Schwiete fasste sich an den Kopf. Solche abstrusen Geschichten erlebte auch nur der alte Schützenoberst Künnemeier.
Dieser Wilfried Kloppenburg war in der Tat seit gestern Abend nicht mehr aufgetaucht. Das hatte seine Frau bestätigt.
Angeblich war einer der Entführer Werner Hatzfeld. Von dem hatten sich Winter und Künnemeier das Nummernschild gemerkt. Genau der Werner Hatzfeld, dem nicht nur das in die Luft gesprengte Haus gehörte, sondern auch die Immobilie, in der der Club Oase untergebracht war. Und genau der Werner Hatzfeld, der bei Staatsanwalt Becker wahrscheinlich ein- und ausging.
Schwiete hatte sofort eine Fahndung nach dem Fahrzeug eingeleitet. Die Kollegen waren bereits bei Hatzfeld zu Hause gewesen, hatten ihn jedoch nicht angetroffen.
Hauptkommissar Schwiete rieb sich die Augen.
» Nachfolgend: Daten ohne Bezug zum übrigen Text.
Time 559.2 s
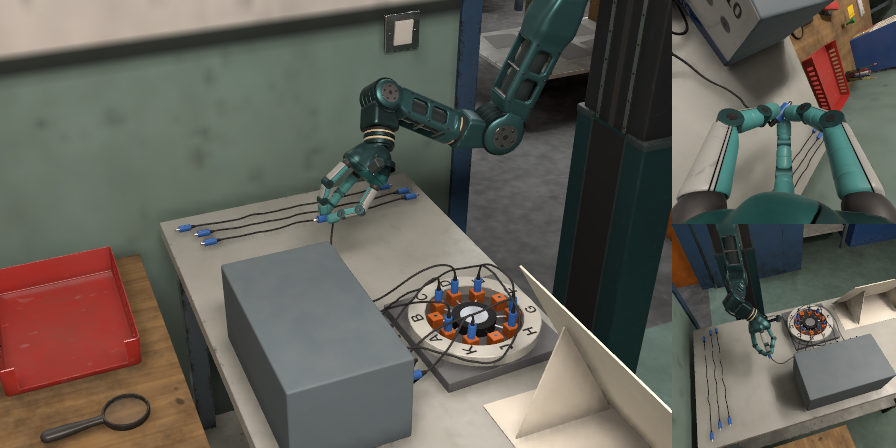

Er hatte nicht nur wenig, er hatte auch schlecht geschlafen, denn er hatte andauernd an Karen Raabe denken müssen. Ja, er fand sie bemerkenswert, keine Frage, aber was hatte ihn geritten, als er sie zum Essen einlud? Schwiete war noch nie mit einer Frau ausgegangen. Wie gestaltete man so einen Abend?, fragte er sich. Über was für Themen unterhielt man sich? Er hätte sich ohrfeigen können. Wieso hatte er seine ausgetretenen Pfade verlassen und sich auf dieses Abenteuer eingelassen?
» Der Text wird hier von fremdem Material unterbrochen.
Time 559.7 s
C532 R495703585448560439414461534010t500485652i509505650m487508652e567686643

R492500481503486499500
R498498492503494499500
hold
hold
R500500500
Aus beruflicher Sicht würde der Tag viel Arbeit mit sich bringen. Vielleicht entwickelten sich die Ereignisse so dramatisch, dass Schwiete die Verabredung heute Abend absagen konnte. Vielleicht sollte er es gleich jetzt erledigen, dann hatte er eine Sorge weniger. Schwiete sah auf seine Armbanduhr. Gleich halb sieben. Um diese Zeit war Karen Raabe mit Sicherheit noch nicht im Büro. Eine private Telefonnummer hatte er nicht. Er musste die Absage der Verabredung nach hinten schieben.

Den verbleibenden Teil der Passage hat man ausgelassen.